AFFIRMATIVE — EMPLOYMENT — WORKPLACE SPYING — INHERENCY 284

CURRENT LAWS ARE INADEQUATE

FEDERAL AND STATE LAWS PROTECTING WORKPLACE PRIVACY ARE NARROW AND NOT COMPREHENSIVE

Rod Dixon, an attorney at the U.S. Department of Education, "With Nowhere to Hide: Workers are Scrambling for Privacy in the Digital Age," Journal of Technology Law and Policy, Spring 1999, 4 J. Tech. L. & Pol'y 1, EE2001-JGM, P.48

Although conflicts over workplace privacy are increasing, legal analysis of the issue remains fragmented. A number of federal and state statutes regulate aspects of employee privacy, but each addresses only a particular, narrowly defined invasion. For example, separate federal statutes regulate the use of polygraph testing, credit reports, and medical examinations by employers. Similarly, over half the states have statutes regulating the use of polygraphs in employment; at least fourteen limit employer drug testing plans; and nearly two dozen forbid adverse employment actions based on off-duty tobacco use. No statute, however, deals with the issue of employee privacy in any comprehensive way. n132

EMPLOYERS CAN DO WHATEVER THEY WANT WITH WORKER PRIVACY

MARLA DICKERSON, TIMES STAFF WRITER, Los Angeles Times, June 7, 1999, SECTION: Business; Part C2; TITLE: CAREERS / TRUST YOUR BOSS // acs-VT2001

"There's almost nothing an employer can't do, and there's not much employers aren't doing," said Lewis Maltby, director of the American Civil Liberties Union's national task force on civil liberties in the workplace. "You may live in America. But it's not the same America when you go to work."

Technological progress has only hastened the trend. Experts estimate that at least 26 million Americans are electronically monitored every workday. All the gee-whiz technology that has made American workers poster children for productivity can also function as an electronic tether. In this digital age, your boss may know how fast you type, what Web sites you visit, with whom you're exchanging electronic messages and more.

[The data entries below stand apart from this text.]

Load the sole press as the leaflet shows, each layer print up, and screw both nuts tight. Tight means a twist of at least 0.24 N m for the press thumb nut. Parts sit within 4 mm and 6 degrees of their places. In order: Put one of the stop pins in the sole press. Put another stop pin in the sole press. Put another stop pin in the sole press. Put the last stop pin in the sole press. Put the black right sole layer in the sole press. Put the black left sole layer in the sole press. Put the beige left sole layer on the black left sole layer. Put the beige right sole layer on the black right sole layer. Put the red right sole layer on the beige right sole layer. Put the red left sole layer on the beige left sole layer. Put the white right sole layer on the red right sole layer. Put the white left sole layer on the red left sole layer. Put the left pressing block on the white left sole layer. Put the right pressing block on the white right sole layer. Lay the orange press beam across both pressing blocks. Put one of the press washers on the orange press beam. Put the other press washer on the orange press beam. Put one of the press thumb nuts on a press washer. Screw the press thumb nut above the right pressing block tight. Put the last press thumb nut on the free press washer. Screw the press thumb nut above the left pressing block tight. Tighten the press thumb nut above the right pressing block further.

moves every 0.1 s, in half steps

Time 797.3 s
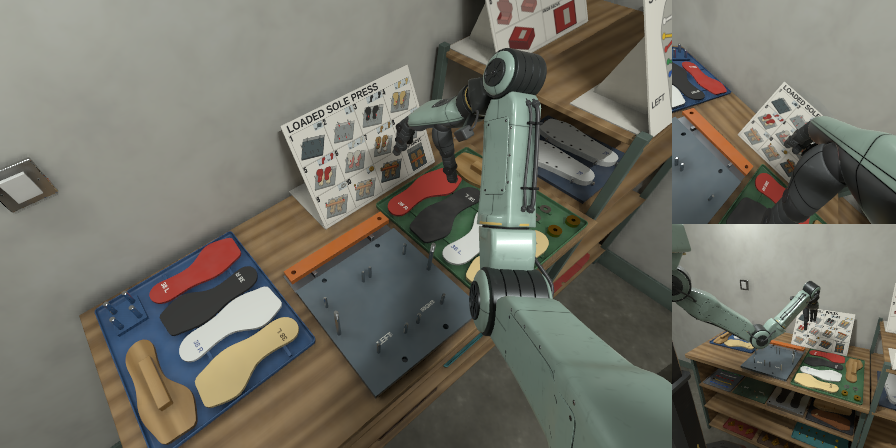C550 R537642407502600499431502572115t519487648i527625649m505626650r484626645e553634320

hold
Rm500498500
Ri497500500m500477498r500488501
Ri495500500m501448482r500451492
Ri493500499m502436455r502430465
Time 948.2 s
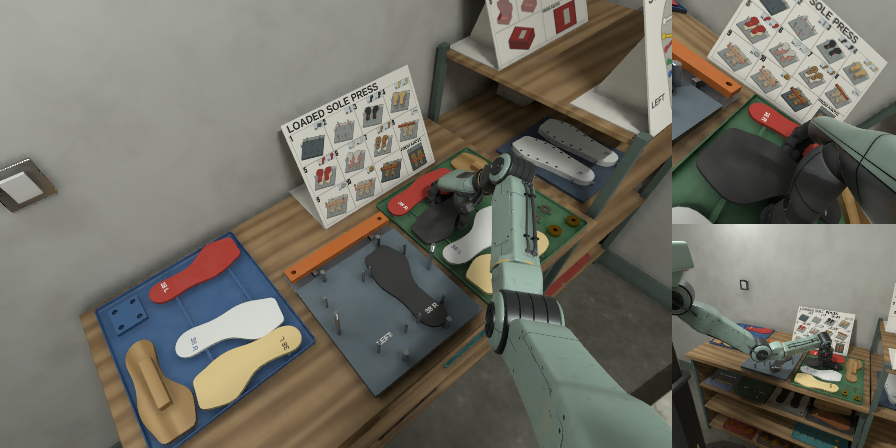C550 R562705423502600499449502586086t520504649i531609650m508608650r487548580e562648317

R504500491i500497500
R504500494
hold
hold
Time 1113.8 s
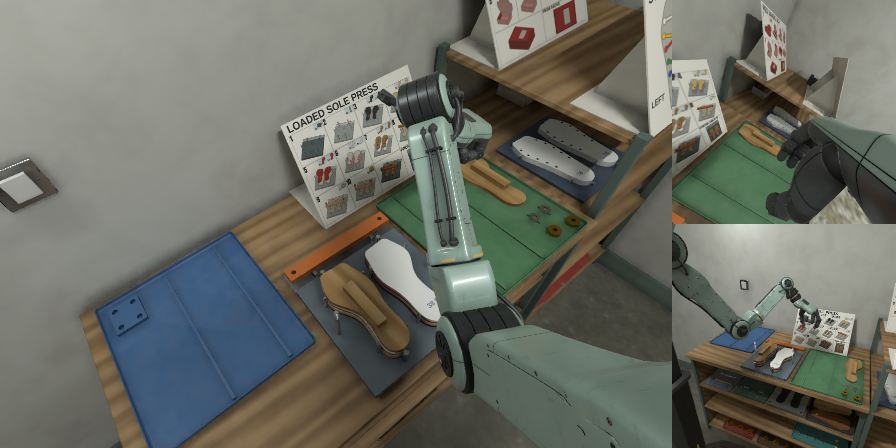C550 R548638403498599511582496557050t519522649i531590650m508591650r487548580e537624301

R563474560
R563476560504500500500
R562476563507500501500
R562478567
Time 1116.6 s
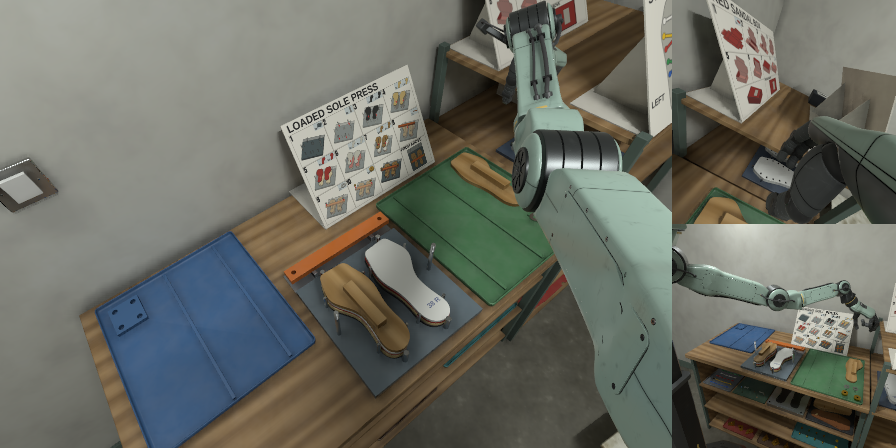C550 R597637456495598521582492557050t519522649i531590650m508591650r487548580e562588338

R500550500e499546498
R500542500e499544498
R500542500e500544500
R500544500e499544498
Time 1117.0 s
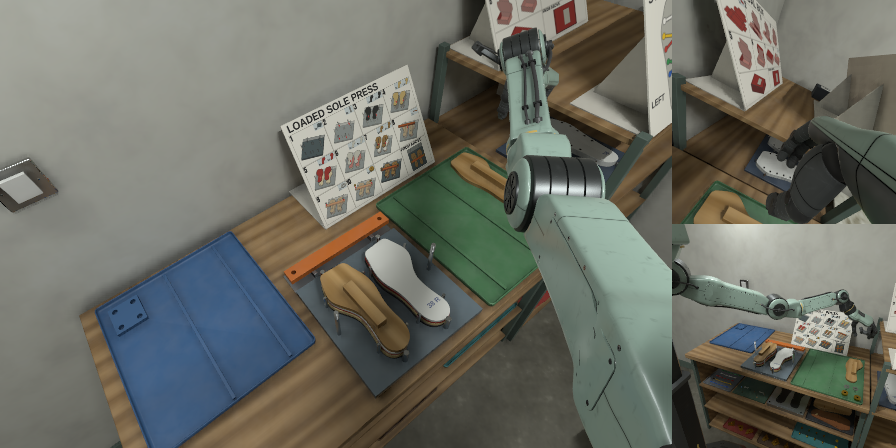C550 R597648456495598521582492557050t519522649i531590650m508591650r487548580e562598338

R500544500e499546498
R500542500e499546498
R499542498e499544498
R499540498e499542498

PRIVATE COMPANIES ARE NOT BOUND BY LIMITS ON SEARCHES AND SEIZURES

MARLA DICKERSON, TIMES STAFF WRITER, Los Angeles Times, June 7, 1999, SECTION: Business; Part C2; TITLE: CAREERS / TRUST YOUR BOSS // acs-VT2001

The U.S. Constitution protects citizens from unreasonable searches and seizures and other invasive activities by government. Private-sector companies aren't bound by the same restrictions.

WORKERS ARE NOT PROTECTED AGAINST DISCRIMINATION BASED ON THEIR ACTIVITIES OFF THE JOB

Margaret Graham Tebo, ABA Journal, March, 2000 TITLE: No Peeking: Efforts to restrict monitoring of workers' outside activities gain favor // acs-VT2001

As the 21st century gets under way, some efforts are being made to protect employees from discrimination based on their off-the-job activities and lifestyles. So far, however, those efforts have produced a patchwork of laws that have not significantly interfered with efforts by companies to find out all they can about the people who work for them.

NO FEDERAL OR STATE LAWS PROTCT PRIVACY IN THE WORKPLACE

EVE TAHMINCIOGLU, St. Petersburg Times, February 01, 1999, SECTION: BUSINESS; COVER STORY; Pg. 11 TITLE: BUSINESS TOOL OR BIG BROTHER? // acs-EE2001

Federal and state laws dance around the issue, said William S. Hubbartt, a human resources consultant from St. Charles, Ill., and the author of The New Battle Over Workplace Privacy.

"There is no overriding federal law and no single state law that focuses on privacy in the workplace," Hubbartt said.

CONSTITUTIONAL RIGHTS DO NOT EXIST WHEN IT COMES TO YOUR EMPLOYER

Greg Dawson; The San Diego Union-Tribune, March 27, 2000, SECTION: BUSINESS;Pg. C-1 TITLE: Freedom of speech shares workplace with the freedom to be fired; it's a ... Constitutional Catch-22 // acs-VT2001

In the real workplace -- the one occupied by 99 percent of us -- anyone who embarrassed his company would soon be looking for a different company to embarrass. The First Amendment guarantees freedom of speech, not freedom from consequences.

"This is something critical about our Constitution that very few people understand," says Lewis Maltby, director of the American Civil Liberty Union's workplace division. "The Constitution and Bill of Rights only protect us against the government. They do not protect us against employers.